WorkType::from_name() uses these defaults:

  • Bursty: burst_duration=50ms, sleep_duration=100ms
  • PipeIo: burst_iters=1024
  • FutexPingPong: spin_iters=1024
  • CachePressure: size_kb=32, stride=64
  • CacheYield: size_kb=32, stride=64
  • CachePipe: size_kb=32, burst_iters=1024
  • FutexFanOut: fan_out=4, spin_iters=1024
  • FanOutCompute: fan_out=4, cache_footprint_kb=256, operations=5, sleep_usec=100
  • AffinityChurn: spin_iters=1024
  • PolicyChurn: spin_iters=1024
  • PageFaultChurn: region_kb=4096, touches_per_cycle=256, spin_iters=64
  • MutexContention: contenders=4, hold_iters=256, work_iters=1024

String lookup

WorkType::from_name() accepts PascalCase names matching the enum variants (e.g. "SpinWait", "FutexPingPong"). Sequence and Custom return None because they require explicit construction parameters. WorkType::ALL_NAMES lists every variant name. WorkType::name() returns the PascalCase name for a given value; for Custom, it returns the user-provided name field.

WorkloadConfig

WorkloadConfig is the low-level struct passed to WorkloadHandle::spawn(). CgroupDef builds one internally; use WorkloadConfig directly when calling setup_cgroups() or WorkloadHandle::spawn() in custom scenarios.

pub struct WorkloadConfig {
    pub num_workers: usize,           // Number of worker processes to fork
    pub affinity: AffinityIntent,     // Per-worker affinity intent (resolved at spawn time)
    pub work_type: WorkType,          // What each worker does
    pub sched_policy: SchedPolicy,    // Linux scheduling policy
    pub mem_policy: MemPolicy,        // NUMA memory placement policy
    pub mpol_flags: MpolFlags,        // Optional mode flags for set_mempolicy(2)
    pub nice: Option<i32>,            // Per-worker nice via setpriority(2); None inherits
    pub clone_mode: CloneMode,        // Fork (default) or Thread dispatch
    pub comm: Option<Cow<'static, str>>, // task->comm via prctl(PR_SET_NAME); kernel truncates to 15 bytes
    pub uid: Option<u32>,             // Effective UID via setresuid; None inherits
    pub gid: Option<u32>,             // Effective GID via setresgid; None inherits
    pub numa_node: Option<u32>,       // Restrict affinity to one NUMA node's CPU set
    pub composed: Vec<WorkSpec>,      // Secondary worker groups spawned alongside the primary
}

Default: 1 worker, AffinityIntent::Inherit, SpinWait, Normal policy, Default mem_policy, no mpol_flags, nice/comm/uid/gid/numa_node = None, clone_mode = Fork, composed = empty.

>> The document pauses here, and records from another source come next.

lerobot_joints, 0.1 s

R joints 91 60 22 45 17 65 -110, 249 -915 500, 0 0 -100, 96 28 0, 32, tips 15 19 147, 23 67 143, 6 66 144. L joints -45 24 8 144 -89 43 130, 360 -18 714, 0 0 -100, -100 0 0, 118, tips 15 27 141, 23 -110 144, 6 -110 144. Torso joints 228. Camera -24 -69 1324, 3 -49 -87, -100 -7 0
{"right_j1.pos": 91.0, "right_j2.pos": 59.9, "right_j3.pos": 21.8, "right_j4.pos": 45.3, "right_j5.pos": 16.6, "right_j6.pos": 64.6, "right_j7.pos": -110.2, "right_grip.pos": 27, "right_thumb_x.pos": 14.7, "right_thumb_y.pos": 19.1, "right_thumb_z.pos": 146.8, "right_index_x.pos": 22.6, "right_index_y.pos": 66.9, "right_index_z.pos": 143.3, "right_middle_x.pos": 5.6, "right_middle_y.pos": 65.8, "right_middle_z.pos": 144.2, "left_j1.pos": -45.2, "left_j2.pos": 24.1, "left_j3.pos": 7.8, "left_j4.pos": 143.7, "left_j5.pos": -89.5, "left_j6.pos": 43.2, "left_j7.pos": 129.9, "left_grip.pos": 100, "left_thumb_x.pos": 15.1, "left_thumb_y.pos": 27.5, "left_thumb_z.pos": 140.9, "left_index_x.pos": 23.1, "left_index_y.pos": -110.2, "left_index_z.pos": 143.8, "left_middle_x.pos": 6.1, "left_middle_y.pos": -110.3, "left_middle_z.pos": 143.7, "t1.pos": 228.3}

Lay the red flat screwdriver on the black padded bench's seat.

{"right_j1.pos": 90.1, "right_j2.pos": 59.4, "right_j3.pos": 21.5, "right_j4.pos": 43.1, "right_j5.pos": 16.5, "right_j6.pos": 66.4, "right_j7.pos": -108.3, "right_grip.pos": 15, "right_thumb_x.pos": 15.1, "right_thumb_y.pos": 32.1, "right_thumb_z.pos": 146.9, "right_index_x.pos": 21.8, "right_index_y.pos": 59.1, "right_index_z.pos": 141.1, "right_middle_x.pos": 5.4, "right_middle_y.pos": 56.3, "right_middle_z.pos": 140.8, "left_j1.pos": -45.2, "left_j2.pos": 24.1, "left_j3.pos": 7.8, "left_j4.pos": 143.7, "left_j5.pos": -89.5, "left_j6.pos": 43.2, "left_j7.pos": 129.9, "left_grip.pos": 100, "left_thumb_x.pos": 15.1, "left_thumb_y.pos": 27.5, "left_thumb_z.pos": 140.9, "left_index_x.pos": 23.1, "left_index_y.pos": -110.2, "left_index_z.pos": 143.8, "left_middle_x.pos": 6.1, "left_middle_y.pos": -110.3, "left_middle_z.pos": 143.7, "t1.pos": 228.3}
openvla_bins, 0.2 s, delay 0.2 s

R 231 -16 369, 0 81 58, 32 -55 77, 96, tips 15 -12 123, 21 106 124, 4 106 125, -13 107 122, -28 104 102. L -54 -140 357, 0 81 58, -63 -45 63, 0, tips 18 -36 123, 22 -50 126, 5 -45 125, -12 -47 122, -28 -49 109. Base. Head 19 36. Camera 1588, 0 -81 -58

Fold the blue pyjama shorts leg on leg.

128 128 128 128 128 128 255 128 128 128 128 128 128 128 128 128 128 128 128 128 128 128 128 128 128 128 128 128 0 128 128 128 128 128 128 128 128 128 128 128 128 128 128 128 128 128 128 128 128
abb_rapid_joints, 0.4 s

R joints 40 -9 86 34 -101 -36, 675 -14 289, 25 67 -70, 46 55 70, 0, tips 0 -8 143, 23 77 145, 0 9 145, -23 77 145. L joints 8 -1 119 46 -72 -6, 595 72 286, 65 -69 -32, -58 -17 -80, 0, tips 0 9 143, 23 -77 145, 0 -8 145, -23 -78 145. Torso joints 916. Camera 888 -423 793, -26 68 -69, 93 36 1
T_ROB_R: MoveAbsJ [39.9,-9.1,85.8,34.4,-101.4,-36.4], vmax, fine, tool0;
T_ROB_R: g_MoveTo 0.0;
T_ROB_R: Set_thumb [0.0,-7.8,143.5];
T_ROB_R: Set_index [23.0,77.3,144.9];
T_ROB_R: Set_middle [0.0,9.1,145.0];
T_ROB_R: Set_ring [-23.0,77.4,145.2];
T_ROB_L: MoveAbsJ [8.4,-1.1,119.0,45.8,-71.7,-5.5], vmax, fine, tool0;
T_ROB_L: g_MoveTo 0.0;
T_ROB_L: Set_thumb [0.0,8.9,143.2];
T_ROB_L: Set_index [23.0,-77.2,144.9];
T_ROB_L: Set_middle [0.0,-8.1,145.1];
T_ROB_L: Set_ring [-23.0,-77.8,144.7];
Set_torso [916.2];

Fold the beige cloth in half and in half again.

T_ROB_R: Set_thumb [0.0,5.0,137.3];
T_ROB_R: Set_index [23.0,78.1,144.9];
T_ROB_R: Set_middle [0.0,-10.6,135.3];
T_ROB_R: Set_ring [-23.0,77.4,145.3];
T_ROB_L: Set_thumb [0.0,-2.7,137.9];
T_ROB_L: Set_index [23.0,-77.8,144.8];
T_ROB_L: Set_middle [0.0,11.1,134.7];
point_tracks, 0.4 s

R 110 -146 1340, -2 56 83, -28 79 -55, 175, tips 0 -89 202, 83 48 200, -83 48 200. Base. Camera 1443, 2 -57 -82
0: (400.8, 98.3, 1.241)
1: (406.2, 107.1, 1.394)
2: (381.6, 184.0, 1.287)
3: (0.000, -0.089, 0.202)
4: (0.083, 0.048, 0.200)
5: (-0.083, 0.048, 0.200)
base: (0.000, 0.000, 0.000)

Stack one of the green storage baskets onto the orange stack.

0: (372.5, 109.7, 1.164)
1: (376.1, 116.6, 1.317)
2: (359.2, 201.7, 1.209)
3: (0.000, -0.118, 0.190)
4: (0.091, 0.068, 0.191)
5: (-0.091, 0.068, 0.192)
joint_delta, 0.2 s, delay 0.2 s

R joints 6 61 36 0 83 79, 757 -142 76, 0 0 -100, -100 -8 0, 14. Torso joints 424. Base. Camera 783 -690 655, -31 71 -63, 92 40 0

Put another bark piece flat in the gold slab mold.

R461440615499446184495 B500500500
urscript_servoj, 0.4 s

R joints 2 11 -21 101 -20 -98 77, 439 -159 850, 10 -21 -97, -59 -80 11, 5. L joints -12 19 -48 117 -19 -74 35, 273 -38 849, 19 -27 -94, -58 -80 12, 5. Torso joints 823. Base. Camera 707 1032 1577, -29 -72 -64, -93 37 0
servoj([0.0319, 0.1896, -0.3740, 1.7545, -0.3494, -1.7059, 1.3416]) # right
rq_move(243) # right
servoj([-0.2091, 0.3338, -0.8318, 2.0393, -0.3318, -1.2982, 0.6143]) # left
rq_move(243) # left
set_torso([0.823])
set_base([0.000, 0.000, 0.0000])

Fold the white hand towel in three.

AffinityIntent is the type-unified affinity expression used at the top level and inside WorkSpec entries — Inherit, Exact(...), and RandomSubset(...) are accepted at WorkloadHandle::spawn; topology-aware variants (SingleCpu, LlcAligned, CrossCgroup, SmtSiblingPair) require scenario context and are rejected at the spawn gate with an actionable diagnostic. composed carries secondary WorkSpec groups that spawn alongside the primary; each composed entry can override work_type, num_workers, sched_policy, affinity, etc., and reports back via WorkerReport::group_idx (0 for the primary, 1..=N for composed entries in declaration order).

See MemPolicy for the NUMA memory placement API.

Scheduling policies

Workers can run under different Linux scheduling policies:

pub enum SchedPolicy {
    Normal,
    Batch,
    Idle,
    Fifo(u32),       // priority 1-99
    RoundRobin(u32), // priority 1-99
    Deadline {
        runtime: Duration,   // budget per period
        deadline: Duration,  // relative deadline from period start
        period: Duration,    // period; Duration::ZERO uses `deadline`
    },
}

Fifo, RoundRobin, and Deadline require CAP_SYS_NICE. The sched-deadline gate (runtime <= deadline <= period, all non-zero unless period == Duration::ZERO, which the kernel substitutes with deadline) is validated user-side in SchedPolicy::deadline() before sched_setattr so a malformed Deadline fails fast rather than tunneling EINVAL through the syscall.

Overriding work types

The work type override (configured via gauntlet or Ctx.work_type_override) replaces the default SpinWait work type for all scenarios that use it. Scenarios with non-SpinWait work types are not overridden.

Overrides to grouped work types (PipeIo, FutexPingPong, CachePipe, FutexFanOut, FanOutCompute, MutexContention) are skipped when num_workers is not divisible by the work type’s group size.

Ops-based scenarios have a separate override mechanism via CgroupDef.swappable. See Ops and Steps.